Stelios Delibasis

Personal information
- Full name: Stylianos Delibasis
- Date of birth: 4 December 1987 (age 38)
- Place of birth: Rethymno, Crete, Greece
- Height: 1.77 m (5 ft 10 in)
- Position: Midfielder

Team information
- Current team: Episkopi
- Number: 8

Youth career
- 1996–2002: EA Rethymno
- 2002–2004: EAR 2000
- 2004–2005: Doxa Platane
- 2005–2007: PAOK

Senior career*
- Years: Team / Apps / (Gls)
- 2007–2010: PAOK / 0 / (0)
- 2008–2009: → Agrotikos Asteras (loan) / 18 / (0)
- 2009–2010: → Kozani (loan) / 28 / (1)
- 2010–2011: Ionikos / 29 / (1)
- 2011–2012: Iraklis Psachna / 22 / (1)
- 2012–: Episkopi / 32 / (3)

= Stelios Delibasis =

Greek footballer

Stylianos "Stelios" Delibasis (Στέλιος Δελήμπασης; born 4 December 1987) is a Greek footballer who currently plays for Episkopi in the Football League 2. He has previously played for Agrotikos Asteras and Kozani on loan from PAOK, as well as Ionikos and Iraklis Psachna.

==Career==

===Early career===
Born in Rethymno, Delibasis started his youth career at EAR 2000's academies in 1996 and was promoted to the first team in 2002. In 2004, he moved to Delta Ethniki side Doxa Platane and stayed there for a year, moving to the youth team of PAOK in 2005.

===PAOK===
He was promoted to the first team of PAOK in 2007, but despite good performances in pre-season friendly matches, he was not deemed fit to play in competitive matches. PAOK proposed a loan move to Thermaikos in August, but Delibasis denied, as he wanted to fight for a place in the starting lineup.
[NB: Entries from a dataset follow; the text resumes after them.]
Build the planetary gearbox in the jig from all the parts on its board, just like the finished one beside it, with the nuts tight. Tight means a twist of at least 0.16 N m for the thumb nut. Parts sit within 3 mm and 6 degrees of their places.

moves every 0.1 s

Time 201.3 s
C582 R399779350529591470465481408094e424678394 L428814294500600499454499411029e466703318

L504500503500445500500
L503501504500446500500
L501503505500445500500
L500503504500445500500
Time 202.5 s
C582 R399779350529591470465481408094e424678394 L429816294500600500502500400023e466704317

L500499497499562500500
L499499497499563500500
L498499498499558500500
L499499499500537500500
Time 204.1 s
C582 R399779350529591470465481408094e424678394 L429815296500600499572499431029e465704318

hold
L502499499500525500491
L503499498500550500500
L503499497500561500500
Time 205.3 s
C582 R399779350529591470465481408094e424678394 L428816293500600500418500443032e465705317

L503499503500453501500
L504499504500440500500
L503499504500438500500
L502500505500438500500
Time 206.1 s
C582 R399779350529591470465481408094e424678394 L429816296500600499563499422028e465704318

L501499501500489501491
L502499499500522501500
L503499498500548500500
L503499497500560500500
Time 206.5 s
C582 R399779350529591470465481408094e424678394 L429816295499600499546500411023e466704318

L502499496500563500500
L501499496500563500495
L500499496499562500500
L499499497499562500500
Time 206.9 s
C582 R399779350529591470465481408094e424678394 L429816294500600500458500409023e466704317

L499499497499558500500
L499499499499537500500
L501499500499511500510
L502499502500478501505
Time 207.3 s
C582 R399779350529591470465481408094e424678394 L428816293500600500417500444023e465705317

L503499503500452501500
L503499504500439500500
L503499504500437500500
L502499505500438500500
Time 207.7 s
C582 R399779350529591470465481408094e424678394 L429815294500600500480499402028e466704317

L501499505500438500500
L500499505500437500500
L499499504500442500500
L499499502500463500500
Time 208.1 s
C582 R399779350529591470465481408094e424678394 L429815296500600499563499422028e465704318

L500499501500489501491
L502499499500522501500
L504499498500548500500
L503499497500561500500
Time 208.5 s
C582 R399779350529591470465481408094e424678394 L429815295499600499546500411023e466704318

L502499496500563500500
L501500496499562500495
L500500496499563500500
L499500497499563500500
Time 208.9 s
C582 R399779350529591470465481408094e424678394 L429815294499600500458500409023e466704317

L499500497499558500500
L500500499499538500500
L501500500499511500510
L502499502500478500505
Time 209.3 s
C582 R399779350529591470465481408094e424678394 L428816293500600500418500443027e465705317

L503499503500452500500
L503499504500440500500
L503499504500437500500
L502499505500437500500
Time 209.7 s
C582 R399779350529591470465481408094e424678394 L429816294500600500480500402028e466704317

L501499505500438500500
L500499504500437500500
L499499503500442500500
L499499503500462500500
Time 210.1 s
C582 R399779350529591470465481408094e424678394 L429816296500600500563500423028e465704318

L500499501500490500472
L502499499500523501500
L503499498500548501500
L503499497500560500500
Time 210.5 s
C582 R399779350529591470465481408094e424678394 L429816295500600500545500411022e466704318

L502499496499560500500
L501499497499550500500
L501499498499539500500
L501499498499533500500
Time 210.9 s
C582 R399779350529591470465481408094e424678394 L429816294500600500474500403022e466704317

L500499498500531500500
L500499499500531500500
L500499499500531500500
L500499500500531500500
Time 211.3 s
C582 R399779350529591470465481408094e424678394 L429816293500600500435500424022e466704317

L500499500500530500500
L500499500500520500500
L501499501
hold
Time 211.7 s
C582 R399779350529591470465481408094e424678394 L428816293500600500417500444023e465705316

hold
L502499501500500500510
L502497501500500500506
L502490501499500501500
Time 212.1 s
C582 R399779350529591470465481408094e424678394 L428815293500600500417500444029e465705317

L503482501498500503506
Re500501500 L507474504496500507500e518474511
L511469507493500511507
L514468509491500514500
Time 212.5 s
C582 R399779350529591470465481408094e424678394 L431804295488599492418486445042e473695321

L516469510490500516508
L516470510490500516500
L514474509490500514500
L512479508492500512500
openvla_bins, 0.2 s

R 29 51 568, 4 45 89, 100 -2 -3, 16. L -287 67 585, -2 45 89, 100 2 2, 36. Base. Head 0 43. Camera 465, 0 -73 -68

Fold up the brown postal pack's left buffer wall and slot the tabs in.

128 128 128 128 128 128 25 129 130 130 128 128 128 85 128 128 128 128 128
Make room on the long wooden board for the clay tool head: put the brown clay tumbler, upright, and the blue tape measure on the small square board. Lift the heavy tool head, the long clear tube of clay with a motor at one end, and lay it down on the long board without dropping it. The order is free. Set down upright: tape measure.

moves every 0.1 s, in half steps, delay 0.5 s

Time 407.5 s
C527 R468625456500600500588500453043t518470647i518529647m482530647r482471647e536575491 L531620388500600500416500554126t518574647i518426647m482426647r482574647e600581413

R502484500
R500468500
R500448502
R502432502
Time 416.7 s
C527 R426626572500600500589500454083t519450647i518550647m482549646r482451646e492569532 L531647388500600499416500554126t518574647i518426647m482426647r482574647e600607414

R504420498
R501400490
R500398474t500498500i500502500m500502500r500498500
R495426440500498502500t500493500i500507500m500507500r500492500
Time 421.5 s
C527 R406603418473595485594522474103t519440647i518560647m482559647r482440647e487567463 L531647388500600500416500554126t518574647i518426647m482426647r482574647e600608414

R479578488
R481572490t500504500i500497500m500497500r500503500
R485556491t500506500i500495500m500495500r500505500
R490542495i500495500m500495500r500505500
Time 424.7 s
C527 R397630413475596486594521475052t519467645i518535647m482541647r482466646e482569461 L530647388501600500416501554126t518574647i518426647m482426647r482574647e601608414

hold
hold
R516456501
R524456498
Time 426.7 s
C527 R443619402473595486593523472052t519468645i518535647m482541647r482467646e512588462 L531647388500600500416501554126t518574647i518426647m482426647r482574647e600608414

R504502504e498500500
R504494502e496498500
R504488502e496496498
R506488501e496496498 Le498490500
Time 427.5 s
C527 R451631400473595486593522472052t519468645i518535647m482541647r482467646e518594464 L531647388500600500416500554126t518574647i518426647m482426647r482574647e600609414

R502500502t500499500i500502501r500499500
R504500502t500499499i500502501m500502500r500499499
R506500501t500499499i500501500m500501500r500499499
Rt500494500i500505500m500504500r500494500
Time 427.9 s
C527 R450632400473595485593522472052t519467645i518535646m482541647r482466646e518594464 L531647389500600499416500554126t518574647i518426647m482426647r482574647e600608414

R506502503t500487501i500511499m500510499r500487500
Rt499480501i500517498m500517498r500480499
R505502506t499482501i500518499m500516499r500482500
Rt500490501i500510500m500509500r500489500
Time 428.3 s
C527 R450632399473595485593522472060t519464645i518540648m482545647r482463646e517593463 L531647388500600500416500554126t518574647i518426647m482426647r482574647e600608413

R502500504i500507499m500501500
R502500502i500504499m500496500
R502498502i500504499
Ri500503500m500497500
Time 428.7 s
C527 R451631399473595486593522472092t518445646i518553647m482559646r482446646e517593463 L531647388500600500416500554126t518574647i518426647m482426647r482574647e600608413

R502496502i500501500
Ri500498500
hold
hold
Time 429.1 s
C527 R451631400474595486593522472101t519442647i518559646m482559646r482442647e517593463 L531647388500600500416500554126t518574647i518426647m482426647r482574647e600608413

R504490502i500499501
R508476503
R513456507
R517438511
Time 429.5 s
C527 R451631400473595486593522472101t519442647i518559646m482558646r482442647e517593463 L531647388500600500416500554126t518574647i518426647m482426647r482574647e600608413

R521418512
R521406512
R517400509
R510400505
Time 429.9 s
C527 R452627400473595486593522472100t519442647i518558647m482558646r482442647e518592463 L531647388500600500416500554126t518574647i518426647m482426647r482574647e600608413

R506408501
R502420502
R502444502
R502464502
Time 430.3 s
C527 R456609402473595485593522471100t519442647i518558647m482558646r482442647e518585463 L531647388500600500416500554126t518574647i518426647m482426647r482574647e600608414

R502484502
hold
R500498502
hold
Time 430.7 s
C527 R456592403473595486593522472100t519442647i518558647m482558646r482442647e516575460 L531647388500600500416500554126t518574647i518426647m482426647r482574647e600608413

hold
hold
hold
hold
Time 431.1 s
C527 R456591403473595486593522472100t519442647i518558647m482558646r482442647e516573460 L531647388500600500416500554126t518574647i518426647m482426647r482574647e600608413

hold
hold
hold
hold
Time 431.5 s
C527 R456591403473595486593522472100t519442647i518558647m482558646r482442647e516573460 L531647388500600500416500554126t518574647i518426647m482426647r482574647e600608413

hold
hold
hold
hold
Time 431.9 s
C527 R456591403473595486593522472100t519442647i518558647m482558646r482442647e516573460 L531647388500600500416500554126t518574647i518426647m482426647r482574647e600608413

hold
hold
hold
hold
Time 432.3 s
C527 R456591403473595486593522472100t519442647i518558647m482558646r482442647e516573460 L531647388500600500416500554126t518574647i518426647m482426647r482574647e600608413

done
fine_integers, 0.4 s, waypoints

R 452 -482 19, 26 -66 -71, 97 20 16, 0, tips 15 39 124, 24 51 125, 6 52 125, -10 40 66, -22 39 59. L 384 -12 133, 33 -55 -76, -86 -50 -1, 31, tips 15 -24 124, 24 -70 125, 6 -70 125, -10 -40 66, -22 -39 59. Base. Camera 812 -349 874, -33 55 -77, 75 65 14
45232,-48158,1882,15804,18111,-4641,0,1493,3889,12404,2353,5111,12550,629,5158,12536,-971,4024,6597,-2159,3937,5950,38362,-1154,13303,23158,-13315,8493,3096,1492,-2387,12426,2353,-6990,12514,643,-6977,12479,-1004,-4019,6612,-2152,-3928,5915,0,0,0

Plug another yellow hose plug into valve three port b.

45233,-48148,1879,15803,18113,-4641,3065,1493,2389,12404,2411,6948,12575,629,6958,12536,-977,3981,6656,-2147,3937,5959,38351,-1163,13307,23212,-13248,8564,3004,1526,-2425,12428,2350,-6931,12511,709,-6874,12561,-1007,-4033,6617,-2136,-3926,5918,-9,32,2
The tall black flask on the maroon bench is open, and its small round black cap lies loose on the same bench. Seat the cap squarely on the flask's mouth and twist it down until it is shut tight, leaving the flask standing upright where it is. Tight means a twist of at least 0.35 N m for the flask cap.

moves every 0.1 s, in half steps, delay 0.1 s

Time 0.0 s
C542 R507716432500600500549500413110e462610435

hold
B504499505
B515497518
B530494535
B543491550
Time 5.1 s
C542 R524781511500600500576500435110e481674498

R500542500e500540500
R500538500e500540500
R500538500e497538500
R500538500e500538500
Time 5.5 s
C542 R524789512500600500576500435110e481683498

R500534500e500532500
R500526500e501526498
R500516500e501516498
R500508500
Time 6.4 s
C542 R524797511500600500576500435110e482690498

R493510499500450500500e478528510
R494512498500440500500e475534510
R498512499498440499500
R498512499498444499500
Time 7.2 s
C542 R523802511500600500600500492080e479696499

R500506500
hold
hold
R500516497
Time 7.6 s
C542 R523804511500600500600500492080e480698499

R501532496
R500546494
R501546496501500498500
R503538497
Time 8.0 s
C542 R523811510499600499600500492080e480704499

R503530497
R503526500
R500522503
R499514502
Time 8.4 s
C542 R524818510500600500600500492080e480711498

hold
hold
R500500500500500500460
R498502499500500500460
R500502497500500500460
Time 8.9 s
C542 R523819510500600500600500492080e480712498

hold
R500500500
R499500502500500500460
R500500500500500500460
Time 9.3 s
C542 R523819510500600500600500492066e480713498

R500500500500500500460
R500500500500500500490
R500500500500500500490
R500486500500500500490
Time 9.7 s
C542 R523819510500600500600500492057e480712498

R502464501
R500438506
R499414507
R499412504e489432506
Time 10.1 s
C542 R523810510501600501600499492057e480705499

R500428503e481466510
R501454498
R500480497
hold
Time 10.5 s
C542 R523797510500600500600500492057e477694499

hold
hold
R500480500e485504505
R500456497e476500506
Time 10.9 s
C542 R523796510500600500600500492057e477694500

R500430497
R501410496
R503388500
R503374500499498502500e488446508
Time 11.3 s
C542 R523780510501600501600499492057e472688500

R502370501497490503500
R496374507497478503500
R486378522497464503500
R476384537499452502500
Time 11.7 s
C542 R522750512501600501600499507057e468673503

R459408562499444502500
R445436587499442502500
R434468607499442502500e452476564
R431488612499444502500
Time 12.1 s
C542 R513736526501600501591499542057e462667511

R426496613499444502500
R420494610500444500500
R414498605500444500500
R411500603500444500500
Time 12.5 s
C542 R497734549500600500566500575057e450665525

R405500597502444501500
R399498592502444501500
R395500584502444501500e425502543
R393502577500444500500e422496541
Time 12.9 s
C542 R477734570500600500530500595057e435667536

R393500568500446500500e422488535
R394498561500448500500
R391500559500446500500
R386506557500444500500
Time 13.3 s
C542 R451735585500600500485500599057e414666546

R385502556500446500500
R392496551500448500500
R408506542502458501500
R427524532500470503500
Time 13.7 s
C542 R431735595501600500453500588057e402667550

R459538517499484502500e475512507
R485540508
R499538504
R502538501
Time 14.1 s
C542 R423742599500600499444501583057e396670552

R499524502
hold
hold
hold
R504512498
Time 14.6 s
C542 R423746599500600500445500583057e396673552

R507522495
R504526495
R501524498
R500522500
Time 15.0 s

A first team opportunity never came by, so in 2008 he was loaned out to Agrotikos Asteras in the Football League, for which he appeared in 18 league matches. In 2009, he joined Football League 2 side Kozani, again on loan – he made 28 appearances for the club, scoring a goal.

===Ionikos===
Delibasis was released from PAOK in July 2010 and joined Ionikos, who were playing in the Football League at the time. There, he made 29 league appearances and scored the winning goal in a home match against Anagennisi Karditsa – in the season's end however, Ionikos were relegated to the Football League 2 due to forgery, and Delibasis was subsequently released.

===Iraklis Psachna===
In 2011, Delibasis joined Evia-based Iraklis Psachna, who were recently promoted to the Football League. He made 22 league appearances for the club, scoring one goal in an away game against Vyzas which ended 1–1.

===Episkopi===
After seven years away from Rethymno, Delibasis returned to his hometown in summer 2012 to play for local team Episkopi, who were promoted to the Football League 2 for the first time in history.